Smokers who successfully completes can enjoy yet another health benefit: cholesterol profiles improved. A boost to the "good" cholesterol appears to contain up despite the weight gain after putting the last cigarette, hints a new study.
If confirmed in future studies, the finding may shed light on the strong and still somewhat mysterious relationship between smoking and heart disease. Up to 20 percent of deaths from heart disease are attributable to smoking, but investigators have not yet had a clear understanding of what lies behind the effect. Smoking is likely to affect the cardiovascular system in a variety of ways, including low oxygen levels and wear one's heart.
Some small studies have also shown that smoking reduces the good cholesterol (HDL) and an increase in bad cholesterol (LDL), a leading researcher Dr. Adam Gepner the University of Wisconsin School of Medicine and Health, Madison, told Reuters Health in an e-mail.
To test the effect of smoking on cholesterol levels more stringent, and in a realistic context, employee Gepner and colleagues more than 1,500 smokers representative of the current population of the United States, including the high proportion of overweight and obese.
The average participant smoked about 21 cigarettes a day before the start of the study. After a year in one of five smoking cessation programs, 334 (36 percent) had successfully quit smoking.
The researchers found that those who quit smoking have increased by an average of around 5 percent, or 2.4 milligrams per deciliter (mg / dl), HDL cholesterol.
Abstainers have also seen an increase in large HDL particles, which are important to reduce the risk of heart disease, so the researchers report in the American Heart Journal.
The effects were slightly stronger in women.

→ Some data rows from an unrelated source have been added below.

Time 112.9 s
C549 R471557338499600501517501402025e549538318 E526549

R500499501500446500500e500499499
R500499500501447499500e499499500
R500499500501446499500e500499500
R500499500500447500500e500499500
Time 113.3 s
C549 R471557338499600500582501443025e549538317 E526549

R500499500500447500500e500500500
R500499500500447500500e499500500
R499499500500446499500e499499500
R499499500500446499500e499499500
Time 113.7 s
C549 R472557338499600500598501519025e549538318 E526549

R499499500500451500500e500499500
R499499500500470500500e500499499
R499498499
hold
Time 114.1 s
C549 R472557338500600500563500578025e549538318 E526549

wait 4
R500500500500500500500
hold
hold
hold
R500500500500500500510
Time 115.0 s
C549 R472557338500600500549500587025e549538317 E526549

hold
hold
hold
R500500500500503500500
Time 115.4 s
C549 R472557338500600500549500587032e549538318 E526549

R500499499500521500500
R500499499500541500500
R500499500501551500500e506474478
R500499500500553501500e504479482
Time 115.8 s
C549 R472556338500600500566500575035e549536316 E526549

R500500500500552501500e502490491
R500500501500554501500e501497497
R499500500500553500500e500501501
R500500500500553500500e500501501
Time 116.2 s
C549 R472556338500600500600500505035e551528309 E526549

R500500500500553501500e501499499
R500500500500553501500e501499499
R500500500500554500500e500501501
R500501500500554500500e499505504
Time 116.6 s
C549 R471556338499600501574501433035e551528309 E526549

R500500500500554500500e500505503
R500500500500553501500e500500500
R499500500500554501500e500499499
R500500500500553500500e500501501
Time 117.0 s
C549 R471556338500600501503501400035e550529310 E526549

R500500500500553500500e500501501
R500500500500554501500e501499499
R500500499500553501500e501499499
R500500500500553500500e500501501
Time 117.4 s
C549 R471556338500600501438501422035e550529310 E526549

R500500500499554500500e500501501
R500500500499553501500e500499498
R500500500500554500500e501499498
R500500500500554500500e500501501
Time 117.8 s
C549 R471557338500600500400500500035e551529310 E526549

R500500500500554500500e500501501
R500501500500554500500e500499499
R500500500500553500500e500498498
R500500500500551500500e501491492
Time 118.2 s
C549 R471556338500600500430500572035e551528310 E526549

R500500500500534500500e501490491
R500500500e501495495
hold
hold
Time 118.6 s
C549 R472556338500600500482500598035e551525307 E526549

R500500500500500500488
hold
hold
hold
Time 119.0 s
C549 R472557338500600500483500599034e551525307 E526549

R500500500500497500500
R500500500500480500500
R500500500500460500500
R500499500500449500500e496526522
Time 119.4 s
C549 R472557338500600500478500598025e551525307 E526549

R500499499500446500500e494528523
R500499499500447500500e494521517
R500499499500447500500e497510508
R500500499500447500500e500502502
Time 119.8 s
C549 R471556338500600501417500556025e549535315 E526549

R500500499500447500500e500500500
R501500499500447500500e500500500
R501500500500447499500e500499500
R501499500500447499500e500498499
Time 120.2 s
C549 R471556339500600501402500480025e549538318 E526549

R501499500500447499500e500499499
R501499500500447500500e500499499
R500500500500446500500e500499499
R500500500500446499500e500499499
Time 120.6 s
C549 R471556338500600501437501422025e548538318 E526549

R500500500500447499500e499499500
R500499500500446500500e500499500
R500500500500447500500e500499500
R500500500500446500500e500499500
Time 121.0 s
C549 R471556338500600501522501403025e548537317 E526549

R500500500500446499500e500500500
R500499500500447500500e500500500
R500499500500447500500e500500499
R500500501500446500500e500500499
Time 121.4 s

However, it does not seem to matter how many cigarettes were smoked at the beginning of the investigation: heavy smokers had similar HDL benefits than lighter smokers after quitting.
One drawback to stop smoking can be weight gain. Indeed, the team that finishes on average were about 10 pounds over a pound or two in the group who relapsed to smoking. Many participants were already obese at baseline, with an average body mass index (BMI) of 29.6. (A BMI between 20 and 25 are generally considered healthy).
Adding books is known to harm cholesterol, increase the wrong kind and reducing the good kind. Consequently, researchers believe that weight gain could offset some of the beneficial effects observed in abstainers.
"Additional benefits on cholesterol levels may actually have been masked by weight gain after stopping to see," said EANPG.
"It is important to advocate for smoking cessation weight gain and the need for a healthy diet and regular exercise during the period of quitting," he added.
Scientists warn that their results do not prove that smoking causes the improvement of cholesterol levels. Further studies are needed to rule out other possible explanations, such as the role of changes in alcohol consumption, which is known to affect HDL.
Gepner stated that it is not clear how smoking can affect cholesterol levels, although it would have been able to make changes to control the distribution of proteins of cholesterol. Smoking can damage these proteins.Regardless, benefits were seen that might translate into better heart health.